Ich habe in meinem Leben unterschiedliche Wasserstellen erlebt. Die ersten Erinnerungen waren in meiner Kindheit in Pommern. Wir lebten auf einem Gut und hatten damals schon fließendes Wasser. Als Tagelöhner hatten wir allerhand Vieh, das laufend mit Wasser versorgt sein musste. Mein Vater oder meine Schwestern, die alle älter waren als ich und schon auf dem Gut arbeiteten, holten es in Eimern von einem 50 Meter entfernten Pumpenhaus. Diese Anlage benutzten fast alle Familien. Für unseren 9-Personen Haushalt standen immer 2 Eimer Wasser in der Küche auf einer Holzbank. Daneben ein Blechbecher, damit konnten wir uns bedienen, wann immer wir Durst hatten, und den hatten wir immer!
Außer Milch, die uns nicht schmeckte, stand uns nur das Wasser zur Verfügung, um unseren Durst zu löschen.

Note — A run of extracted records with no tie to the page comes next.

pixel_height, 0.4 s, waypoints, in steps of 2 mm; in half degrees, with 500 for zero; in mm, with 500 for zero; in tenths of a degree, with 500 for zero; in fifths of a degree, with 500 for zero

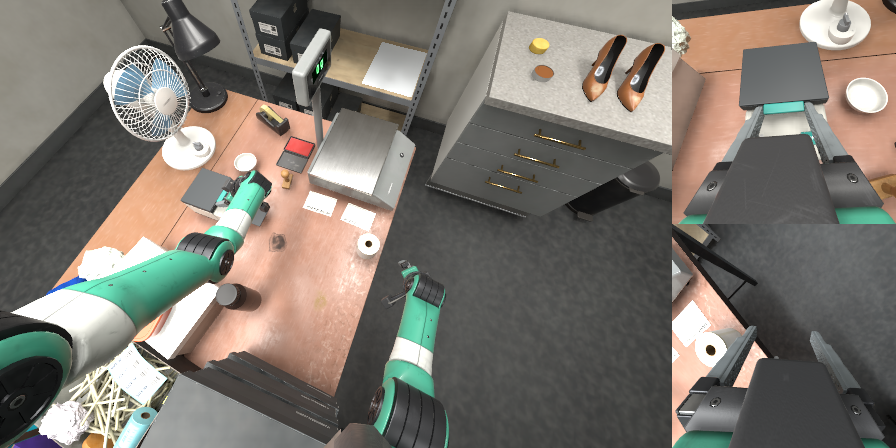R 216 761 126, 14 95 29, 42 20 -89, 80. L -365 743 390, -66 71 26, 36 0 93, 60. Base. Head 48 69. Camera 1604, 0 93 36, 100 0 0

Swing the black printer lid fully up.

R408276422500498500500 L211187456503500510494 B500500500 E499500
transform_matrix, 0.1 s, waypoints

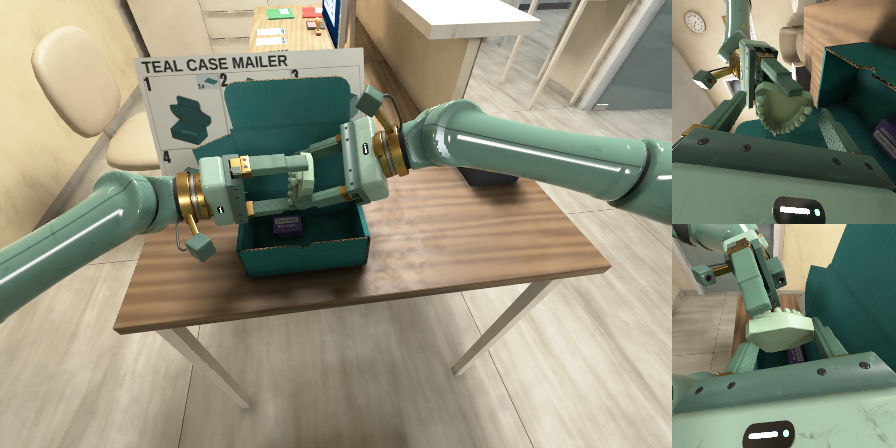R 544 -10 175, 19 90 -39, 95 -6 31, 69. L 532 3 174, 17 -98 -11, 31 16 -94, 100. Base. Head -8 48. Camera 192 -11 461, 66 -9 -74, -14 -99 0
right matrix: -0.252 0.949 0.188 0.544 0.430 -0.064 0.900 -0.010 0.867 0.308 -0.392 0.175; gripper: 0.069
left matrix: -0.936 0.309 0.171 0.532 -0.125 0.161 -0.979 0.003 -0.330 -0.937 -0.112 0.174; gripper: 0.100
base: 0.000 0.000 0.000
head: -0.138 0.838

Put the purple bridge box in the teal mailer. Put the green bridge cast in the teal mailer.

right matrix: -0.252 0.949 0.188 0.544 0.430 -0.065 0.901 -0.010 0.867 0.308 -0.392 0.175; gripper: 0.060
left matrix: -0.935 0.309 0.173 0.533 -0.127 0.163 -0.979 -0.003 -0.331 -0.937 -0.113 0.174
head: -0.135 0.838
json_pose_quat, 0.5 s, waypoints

Sehr wichtig war natürlich das Wasser für die Tiere, Kühe, Hühner, vor allen Dingen die Gänse und Enten schnatterten den ganzen Tag am Wassertrog und verpanschten sehr viel. Rund um den Trog war dann alles matschig.
Sehr aufwändig mit Wasser war dann der Waschtag. Der große Waschkessel, in dem meistens die Schweinekartoffeln gekocht wurden, diente dann für die Wäsche. Sie wurde am Abend im Kessel mit „Sil“ eingeweicht und etwas erwärmt. Den nächsten Tag wurde die Wäsche gerubbelt und mit frischem Wasser gekocht. Mit einem Wäschestampfer wurde sie ab und zu runter gestampft, wenn sich die Laken und Bezüge aufblähten. Mit einem Holzpaddel, der mit „Persil“ beschriftet war, wurde die Wäsche in einer Zinkwanne auf einer Karre zum Pumpenhaus gefahren, um sie dort zu spülen. Die Armatur war dort auch größer: im Nu war die Wanne voll mit frischem Wasser.
In den dritten Spülgang kam dann noch etwas Wäscheblau hinein. Die Wäsche wurde von meiner Mutter ausgewrungen und wieder nach Hause gefahren. Dann wurde alles auf eine lange Leine zum Trocknen aufgehängt, ab und zu kam eine Astgabel als Stütze dazwischen, damit sie nicht so weit durchhing.
Das Pumpenhaus wurde gespeist von einem Wasserturm und einer Wasseraufbereitungsanlage, die wir bei unserem Besuch im Jahre 2005 nur noch als Ruine vorfanden.
Auf unserer Flucht im März 1945 wurden die Ziele so angefahren, dass immer Wasser vorhanden war, in weicher Form auch immer. Mal war es ein Gut, dort war immer fließend Wasser, dann ein Dorf mit einem Brunnen auf dem Marktplatz. Das Wasser war wichtig für uns und noch wichtiger für die Pferde, denn sie waren unsere Investition, um in den Westen zu gelangen.
Meine erste Unterkunft nach unserer Flucht war ein Bauernhof, dort kam das Wasser auch schon „aus der Wand“. Wir trauten dem nicht so recht, gossen dann einen Eimer Wasser in eine kleine Aufbereitungsmaschine und unten kam dann das Wasser raus, das wir trinken durften.
Meine nächste Wohnung war wieder ein kleines Gut. Auch dort kam das Wasser aus Hähnen. In Ellerau 1952 hatten wir eine 20 Meter entfernte Schwengelpumpe, die im Winter mit Stroh umwickelt wurde. Man musste oben etwas Wasser hinein gießen, bevor man überhaupt Wasser hoch pumpen konnte.
Auch 1955 in meiner nächsten Wohnung in Friedrichsgabe waren wir mit einer Pumpe gesegnet, aber die stand bereits auf der Diele und gab uns ohne Probleme immer klares, frisches Wasser.
Als wir uns 1959 ein Grundstück in Quickborn Heide kauften, wurde als erstes ein Brunnen gebohrt und eine Pumpe installiert, die uns in der ganzen Bauphase mit Wasser versorgte. Später, beim Einzug 1963, wurde daraus eine Hauswasseranlage gemacht.
Nachdem wir schon viele Jahre Stadtwasser haben, dient sie noch immer zur Bewässerung für unseren Garten!